Prepare now for cedar fever

Cedar fever is on the way, and ADC allergists say now is the best time to prepare.


From mid-December to early March, Central Texas is blanketed in cedar pollen from the ashe juniper. Ashe juniper is an evergreen shrub native to the south central US and northeastern Mexico, and is often mistaken for mountain cedar.  Its pollen is potent — often causing allergy sufferers to complain of “Cedar Fever.”

Symptoms of cedar fever

  • Irritated Itchy eyes
  • Itchy nose
  • Sinus congestion, sneezing
  • Usually clear mucus

ADC Allergist and Immunologists Dr. John VIllacis and Dr. Scott Oberhoff often tell their patients that avoiding pollen when you can is the first way to reduce allergy symptoms. But ashe juniper can create a massive amount of pollen over the winter months, and avoiding it can be extremely difficult.

How to reduce cedar fever symptoms

What can you do other than staying indoors for three months?

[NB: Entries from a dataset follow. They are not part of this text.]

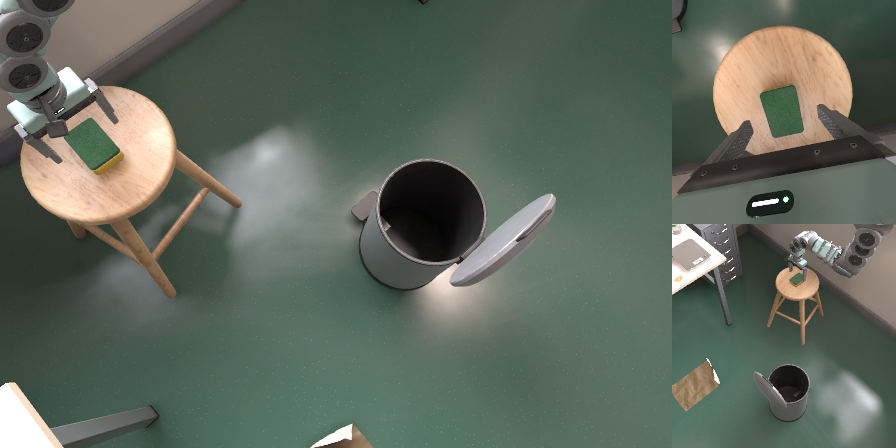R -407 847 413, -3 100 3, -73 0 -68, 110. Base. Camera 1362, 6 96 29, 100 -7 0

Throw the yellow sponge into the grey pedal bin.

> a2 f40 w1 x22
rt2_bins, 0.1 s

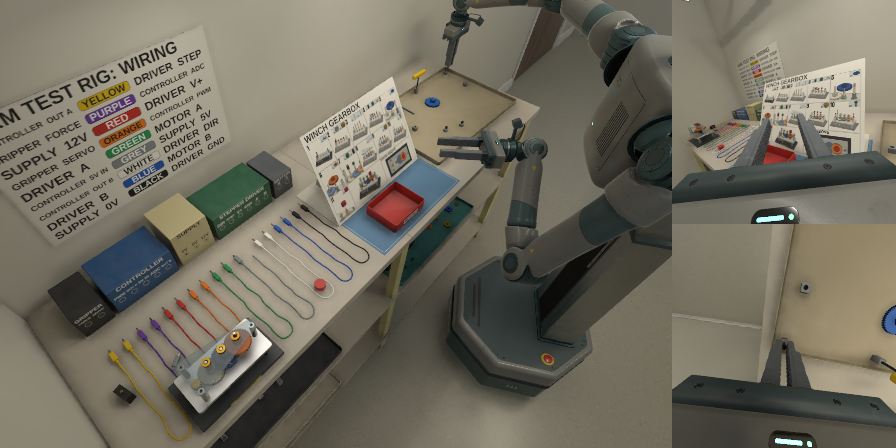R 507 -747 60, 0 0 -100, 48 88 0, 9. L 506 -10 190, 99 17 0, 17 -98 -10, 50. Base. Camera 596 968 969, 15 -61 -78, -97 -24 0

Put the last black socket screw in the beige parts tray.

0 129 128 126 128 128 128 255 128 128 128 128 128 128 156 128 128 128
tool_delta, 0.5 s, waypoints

  • Take action around the house
    Change your bed sheets once a week and try to keep animals outside of the home, especially the bedroom; Change the central AC/heating filter at the beginning of the cedar season.
  • Visit your allergist
    Board-certified allergists can discuss what medications are needed and if you are a candidate for allergy shots.
  • Get your allergy shots
    Allergy shots have been proven to be highly effective against most allergens.  While they may not make you 100 percent symptom free, they can reduce your suffering by a good margin.
  • Start medications early
    This is key. Begin taking allergy medications at least four to six weeks prior to cedar season and continue the through the duration of the season.

If you know you are sensitive to cedar pollen, Dr. Oberhoff says now is the time to begin medications in Central Texas. Cedar season is right around the corner, and it’s best to stay ahead of it so it doesn’t knock you out.